But I wanted to touch his hair. I thought of how, sometimes, when something soft and wet meets
something else soft and wet, one can become adamant, the other, strong. And, so, when his hand
was conveniently close to mine, I placed my hand over his hand. His hand shook, shook, now, shook
- I mean that word for exactly what it means, and he pulled his hand away from my hand. And then
he delivered an exquisite articulation on the theme of his need to reach out, knowing that he
needs to reach out, knowing that others will accept his reaching out, knowing that there are so
many riches to be gained by reaching out. And his inability to reach out.
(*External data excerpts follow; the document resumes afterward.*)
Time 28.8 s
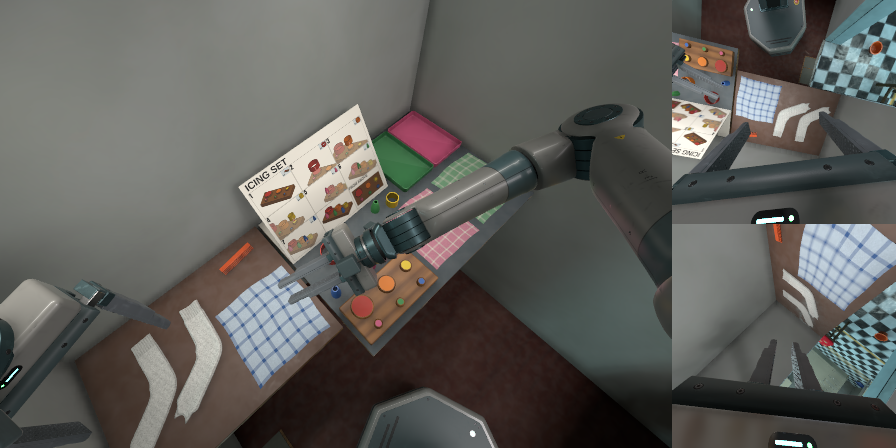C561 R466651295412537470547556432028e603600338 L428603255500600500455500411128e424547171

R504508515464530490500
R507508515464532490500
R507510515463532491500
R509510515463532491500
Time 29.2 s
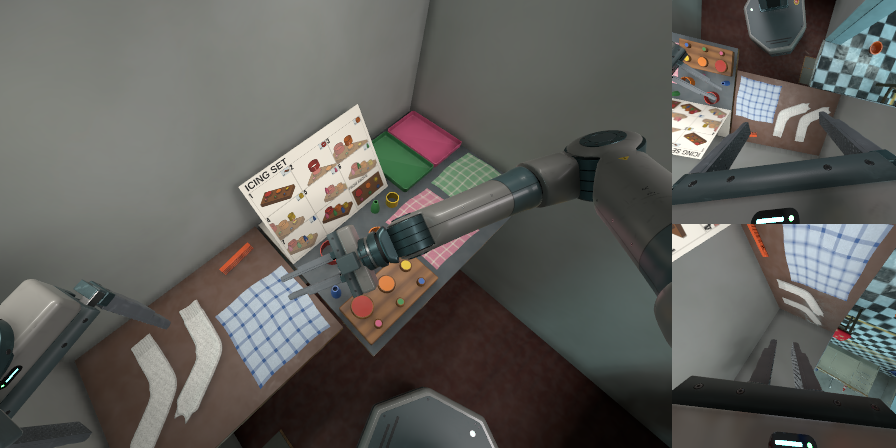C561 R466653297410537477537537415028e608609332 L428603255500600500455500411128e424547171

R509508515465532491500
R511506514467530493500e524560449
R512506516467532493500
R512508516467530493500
I am made the audience of so many cataracts of words in this institution, and I never know quite
how to react. That's a big part of whether you are a success, or not. Whether or not your reaction
is the right one. I was once harangued after a lecture by a fellow grad student, a fully funded
one. "You look so disdainful. Do you think it's safe to show that sort of thing so openly?"
I've never felt safe behind my own face ever since. My reaction this time was apparently not the
right one, either. I could not be comfortable leaning back into impermeability and merely admiring
his pretty words. All I could say was, "I'm sorry," before I rose to go.
Why the crush?
He cleared his throat, when my hand was on the doorknob, and he said, "You actually come
across as quite tough. But just then your whole countenance changed."
"Thank you," I said, before I left.
He's the only man ever to have used the word "countenance" to refer to my face. Reason
enough for a crush on a man, I would say.
© Danusha V.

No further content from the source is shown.